From: Sebastian Reitenbach
Subject: Re: trying to debug problems with NSAutoreleasepool
Date: Tue, 27 Nov 2007 18:43:17 +0100

Richard Frith-Macdonald <richard@tiptree.demon.co.uk> wrote: 
> On 2007-11-27 16:40:36 +0000 "Sebastian Reitenbach" 
> <sebastia@l00-bugdead-prods.de> wrote:
> 
> >> Perhaps you have objects in the poolthat are crashing when they are 
> >> released?
> > I think, that seems to be the case. but how do I find out what kind 
> > of 
> > objects that are? The webui segfaults with the backtrace above, when 
> > I think 
> > it is emptying the last object from the pool, not sure about that.
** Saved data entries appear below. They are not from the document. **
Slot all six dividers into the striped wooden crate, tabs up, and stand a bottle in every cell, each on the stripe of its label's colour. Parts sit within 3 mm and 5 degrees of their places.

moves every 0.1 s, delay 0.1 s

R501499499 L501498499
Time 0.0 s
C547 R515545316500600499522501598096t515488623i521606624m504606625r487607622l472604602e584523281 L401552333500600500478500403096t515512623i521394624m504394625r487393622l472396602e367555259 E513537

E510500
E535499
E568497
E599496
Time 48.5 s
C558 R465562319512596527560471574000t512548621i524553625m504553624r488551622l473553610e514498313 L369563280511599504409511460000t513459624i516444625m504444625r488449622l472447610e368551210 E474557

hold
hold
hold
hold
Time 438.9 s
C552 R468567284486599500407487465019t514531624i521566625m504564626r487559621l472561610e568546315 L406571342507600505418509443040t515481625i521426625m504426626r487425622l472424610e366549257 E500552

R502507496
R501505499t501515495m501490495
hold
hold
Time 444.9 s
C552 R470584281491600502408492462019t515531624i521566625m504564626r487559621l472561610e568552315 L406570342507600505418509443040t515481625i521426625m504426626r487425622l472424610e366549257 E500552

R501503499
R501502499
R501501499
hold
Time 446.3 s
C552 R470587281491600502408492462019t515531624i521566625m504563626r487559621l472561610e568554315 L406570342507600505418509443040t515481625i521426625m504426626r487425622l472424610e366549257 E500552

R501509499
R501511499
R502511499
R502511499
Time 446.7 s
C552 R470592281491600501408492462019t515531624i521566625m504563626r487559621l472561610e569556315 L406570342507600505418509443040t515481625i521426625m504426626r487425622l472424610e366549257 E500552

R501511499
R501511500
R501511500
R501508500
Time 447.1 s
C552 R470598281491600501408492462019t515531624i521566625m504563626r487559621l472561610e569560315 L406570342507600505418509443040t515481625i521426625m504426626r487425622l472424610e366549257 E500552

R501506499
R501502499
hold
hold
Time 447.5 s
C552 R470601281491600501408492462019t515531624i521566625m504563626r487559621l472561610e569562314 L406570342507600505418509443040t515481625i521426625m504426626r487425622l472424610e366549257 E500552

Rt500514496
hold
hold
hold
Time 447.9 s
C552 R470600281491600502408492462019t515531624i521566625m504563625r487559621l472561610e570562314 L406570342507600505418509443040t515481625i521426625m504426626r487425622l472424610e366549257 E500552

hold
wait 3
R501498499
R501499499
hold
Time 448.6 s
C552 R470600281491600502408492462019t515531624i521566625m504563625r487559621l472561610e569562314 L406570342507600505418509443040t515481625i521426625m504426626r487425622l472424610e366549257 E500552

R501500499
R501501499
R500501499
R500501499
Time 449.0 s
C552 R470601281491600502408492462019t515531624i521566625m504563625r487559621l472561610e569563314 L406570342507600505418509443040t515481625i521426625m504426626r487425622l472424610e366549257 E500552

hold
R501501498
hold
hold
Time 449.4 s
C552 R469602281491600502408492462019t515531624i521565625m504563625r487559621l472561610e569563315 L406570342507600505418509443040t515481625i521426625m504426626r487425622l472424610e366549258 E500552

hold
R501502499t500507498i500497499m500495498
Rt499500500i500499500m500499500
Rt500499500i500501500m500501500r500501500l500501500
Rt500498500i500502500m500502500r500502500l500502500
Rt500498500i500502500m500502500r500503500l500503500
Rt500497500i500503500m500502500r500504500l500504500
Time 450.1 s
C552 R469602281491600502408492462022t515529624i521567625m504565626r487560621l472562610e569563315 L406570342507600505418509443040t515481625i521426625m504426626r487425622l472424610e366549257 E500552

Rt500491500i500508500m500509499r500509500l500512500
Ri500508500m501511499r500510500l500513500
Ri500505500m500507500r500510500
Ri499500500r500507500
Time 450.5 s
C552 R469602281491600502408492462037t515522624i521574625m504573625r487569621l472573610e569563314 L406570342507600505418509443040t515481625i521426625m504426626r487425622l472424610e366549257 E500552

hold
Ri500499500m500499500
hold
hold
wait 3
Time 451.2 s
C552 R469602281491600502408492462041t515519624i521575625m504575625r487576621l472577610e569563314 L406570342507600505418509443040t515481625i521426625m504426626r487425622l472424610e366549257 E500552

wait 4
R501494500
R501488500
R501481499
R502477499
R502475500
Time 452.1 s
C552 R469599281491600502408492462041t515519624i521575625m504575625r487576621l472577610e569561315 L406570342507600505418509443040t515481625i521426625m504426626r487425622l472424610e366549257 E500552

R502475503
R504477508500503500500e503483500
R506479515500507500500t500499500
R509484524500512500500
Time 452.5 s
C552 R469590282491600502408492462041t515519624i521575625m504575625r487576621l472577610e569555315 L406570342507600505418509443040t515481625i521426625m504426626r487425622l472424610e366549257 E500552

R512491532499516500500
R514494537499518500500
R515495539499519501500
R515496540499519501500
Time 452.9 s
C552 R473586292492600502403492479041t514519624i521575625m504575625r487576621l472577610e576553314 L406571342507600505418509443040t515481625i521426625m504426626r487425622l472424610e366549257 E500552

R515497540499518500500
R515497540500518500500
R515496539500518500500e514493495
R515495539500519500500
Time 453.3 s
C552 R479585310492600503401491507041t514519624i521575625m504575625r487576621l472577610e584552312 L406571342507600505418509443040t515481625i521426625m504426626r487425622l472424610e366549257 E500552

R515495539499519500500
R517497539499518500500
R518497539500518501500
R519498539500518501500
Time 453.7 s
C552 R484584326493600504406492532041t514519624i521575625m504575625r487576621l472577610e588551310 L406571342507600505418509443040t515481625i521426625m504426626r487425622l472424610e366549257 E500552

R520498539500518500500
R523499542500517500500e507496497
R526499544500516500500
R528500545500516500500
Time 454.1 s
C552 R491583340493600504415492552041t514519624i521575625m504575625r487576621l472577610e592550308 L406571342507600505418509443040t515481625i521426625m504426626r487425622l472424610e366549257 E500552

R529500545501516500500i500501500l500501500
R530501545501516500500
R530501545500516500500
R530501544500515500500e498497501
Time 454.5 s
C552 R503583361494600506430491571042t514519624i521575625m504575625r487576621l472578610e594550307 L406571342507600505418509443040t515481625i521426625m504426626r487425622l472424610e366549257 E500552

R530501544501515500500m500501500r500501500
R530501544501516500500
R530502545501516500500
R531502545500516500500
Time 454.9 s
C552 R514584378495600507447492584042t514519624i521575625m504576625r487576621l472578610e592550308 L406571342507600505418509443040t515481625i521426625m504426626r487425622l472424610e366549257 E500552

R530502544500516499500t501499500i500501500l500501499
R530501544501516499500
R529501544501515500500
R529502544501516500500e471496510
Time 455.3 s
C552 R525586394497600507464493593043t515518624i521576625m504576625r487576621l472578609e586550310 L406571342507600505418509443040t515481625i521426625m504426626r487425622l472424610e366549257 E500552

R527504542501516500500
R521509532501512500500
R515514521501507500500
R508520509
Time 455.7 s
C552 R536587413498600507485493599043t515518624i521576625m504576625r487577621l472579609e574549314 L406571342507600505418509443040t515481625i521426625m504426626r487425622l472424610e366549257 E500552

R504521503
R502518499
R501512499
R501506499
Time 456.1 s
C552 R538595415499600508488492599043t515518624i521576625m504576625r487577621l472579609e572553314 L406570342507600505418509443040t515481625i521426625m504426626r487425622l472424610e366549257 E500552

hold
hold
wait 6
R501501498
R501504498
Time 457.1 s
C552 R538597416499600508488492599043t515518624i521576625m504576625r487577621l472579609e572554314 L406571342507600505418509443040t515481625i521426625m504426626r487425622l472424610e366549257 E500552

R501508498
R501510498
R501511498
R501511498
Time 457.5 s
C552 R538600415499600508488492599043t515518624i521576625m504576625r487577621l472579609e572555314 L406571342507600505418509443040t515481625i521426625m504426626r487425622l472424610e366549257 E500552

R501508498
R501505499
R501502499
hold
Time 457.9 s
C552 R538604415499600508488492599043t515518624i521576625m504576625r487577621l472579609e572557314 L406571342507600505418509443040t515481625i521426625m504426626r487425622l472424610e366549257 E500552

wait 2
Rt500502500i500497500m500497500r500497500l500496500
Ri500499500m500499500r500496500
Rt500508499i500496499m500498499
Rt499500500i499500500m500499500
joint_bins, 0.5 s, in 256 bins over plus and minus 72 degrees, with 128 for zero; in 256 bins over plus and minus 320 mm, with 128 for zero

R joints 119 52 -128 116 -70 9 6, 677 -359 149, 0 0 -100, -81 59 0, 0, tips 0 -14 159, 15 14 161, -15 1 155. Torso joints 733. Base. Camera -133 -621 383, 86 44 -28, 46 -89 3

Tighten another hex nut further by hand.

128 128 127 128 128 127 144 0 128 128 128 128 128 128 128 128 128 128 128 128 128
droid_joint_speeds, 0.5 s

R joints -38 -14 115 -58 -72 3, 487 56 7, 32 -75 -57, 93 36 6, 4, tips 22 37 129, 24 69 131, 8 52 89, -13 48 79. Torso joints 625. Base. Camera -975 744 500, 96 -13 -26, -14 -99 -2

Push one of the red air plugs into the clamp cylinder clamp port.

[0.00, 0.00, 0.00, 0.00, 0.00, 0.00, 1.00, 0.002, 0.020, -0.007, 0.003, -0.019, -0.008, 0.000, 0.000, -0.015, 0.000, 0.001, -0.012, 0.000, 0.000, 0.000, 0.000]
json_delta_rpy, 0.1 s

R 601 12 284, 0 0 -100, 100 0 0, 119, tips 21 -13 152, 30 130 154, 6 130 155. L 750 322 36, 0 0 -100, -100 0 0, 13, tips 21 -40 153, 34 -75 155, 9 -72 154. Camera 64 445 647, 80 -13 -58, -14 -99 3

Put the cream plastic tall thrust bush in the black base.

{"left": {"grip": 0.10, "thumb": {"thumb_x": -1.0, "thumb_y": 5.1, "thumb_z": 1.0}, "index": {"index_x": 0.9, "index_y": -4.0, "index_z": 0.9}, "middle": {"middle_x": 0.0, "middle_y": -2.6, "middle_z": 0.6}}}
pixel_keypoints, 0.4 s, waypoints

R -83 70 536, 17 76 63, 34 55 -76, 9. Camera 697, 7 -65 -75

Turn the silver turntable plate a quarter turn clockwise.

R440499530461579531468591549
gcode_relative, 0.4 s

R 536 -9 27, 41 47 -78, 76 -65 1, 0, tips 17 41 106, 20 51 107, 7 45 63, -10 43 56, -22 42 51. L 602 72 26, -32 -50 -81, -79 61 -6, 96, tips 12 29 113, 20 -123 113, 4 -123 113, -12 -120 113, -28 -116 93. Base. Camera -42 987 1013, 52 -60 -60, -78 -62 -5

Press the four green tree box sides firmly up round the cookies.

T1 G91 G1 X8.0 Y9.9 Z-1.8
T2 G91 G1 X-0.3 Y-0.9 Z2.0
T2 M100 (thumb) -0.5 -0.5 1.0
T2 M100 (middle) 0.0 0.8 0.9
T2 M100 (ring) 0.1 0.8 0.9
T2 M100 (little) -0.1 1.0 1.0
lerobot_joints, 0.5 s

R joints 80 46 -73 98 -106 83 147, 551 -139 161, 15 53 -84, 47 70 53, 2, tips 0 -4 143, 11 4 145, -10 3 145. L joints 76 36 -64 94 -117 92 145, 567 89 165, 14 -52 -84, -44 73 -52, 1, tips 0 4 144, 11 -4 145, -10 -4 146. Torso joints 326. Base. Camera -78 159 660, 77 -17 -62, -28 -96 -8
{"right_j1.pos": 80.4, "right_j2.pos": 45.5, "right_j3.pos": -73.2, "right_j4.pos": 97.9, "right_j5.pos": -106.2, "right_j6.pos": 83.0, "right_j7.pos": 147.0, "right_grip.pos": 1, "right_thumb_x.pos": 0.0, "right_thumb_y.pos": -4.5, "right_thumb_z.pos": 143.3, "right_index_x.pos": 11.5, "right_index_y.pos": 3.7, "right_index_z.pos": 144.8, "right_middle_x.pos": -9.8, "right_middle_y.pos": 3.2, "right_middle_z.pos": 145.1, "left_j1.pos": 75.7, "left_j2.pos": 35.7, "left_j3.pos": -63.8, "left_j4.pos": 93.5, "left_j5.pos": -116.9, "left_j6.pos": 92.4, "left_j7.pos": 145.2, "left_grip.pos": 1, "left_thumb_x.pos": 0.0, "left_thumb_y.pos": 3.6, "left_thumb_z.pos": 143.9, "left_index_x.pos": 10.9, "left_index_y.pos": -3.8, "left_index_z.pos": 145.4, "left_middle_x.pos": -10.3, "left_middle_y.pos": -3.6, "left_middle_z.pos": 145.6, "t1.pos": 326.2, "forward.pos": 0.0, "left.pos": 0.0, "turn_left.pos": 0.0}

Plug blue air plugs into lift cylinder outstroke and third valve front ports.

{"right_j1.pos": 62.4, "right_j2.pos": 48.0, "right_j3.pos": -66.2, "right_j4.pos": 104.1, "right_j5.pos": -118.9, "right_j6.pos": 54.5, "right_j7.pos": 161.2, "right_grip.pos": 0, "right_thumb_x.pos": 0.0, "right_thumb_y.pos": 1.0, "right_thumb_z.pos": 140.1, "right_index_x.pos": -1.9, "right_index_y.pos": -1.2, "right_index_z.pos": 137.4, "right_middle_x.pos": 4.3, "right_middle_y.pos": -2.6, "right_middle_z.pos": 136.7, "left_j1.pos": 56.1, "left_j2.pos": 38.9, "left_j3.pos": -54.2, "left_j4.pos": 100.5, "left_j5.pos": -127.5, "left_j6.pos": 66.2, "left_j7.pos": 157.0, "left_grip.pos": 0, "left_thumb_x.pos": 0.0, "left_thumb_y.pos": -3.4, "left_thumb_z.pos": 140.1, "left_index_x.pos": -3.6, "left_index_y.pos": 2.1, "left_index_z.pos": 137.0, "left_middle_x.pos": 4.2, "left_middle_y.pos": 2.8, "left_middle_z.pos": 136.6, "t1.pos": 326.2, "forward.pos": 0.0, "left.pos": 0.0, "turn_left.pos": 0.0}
I 
> > do not 
> > fully understand what is going on there.
> 
> Understandable ... the autorelease mechanism is pretty performance 
> critical, so it works hard to be fast and sacrifices some readability 
> for speed.  While emptying a pool, the code caches method 
> implementations to avoid having to do multiple method lookups for 
> objects which are all of the same class.  It caches the 
> implementations in a tiny hash table based on the address of the class 
> (shifted right a few bits to allow for the fact that classes tend to 
> be aligned on 4 or 8 byte boundaries, so the low few bits are useless 
> as a hash).
> 
> > At least at ten places in opengroupware I commented out a [pool 
> > release]; or 
> > equivalent, to prevent these crashers.
> > 
> > As I doubt, that commenting out these lines, is the right solution,
> Almost certainly not ... that probably introduces a big memory leak.
> 
> Most likely you have a problem with objects being released more times 
> than they are retained.
> 
> You can call [NSObject enableDoubleReleaseCheck: YES]; to turn on some 
> checking for this ... but it will slow down your code quite a bit.
> 
> You can set the environment variable NSZombieEnabled to YES ... which 
> will give you diagnostics about any attempt to use a deallocated 
> object, but will use lots of memory.
> You can also set NSDeallocateZombies to YES to avoid leaking memory as 
> zombie objects, but this will give you less informative and less 
> reliable (the memory from a deallocated object could have been re-used 
> as another object) logging.
thanks a lot for these hints, I'll see how far I get with these.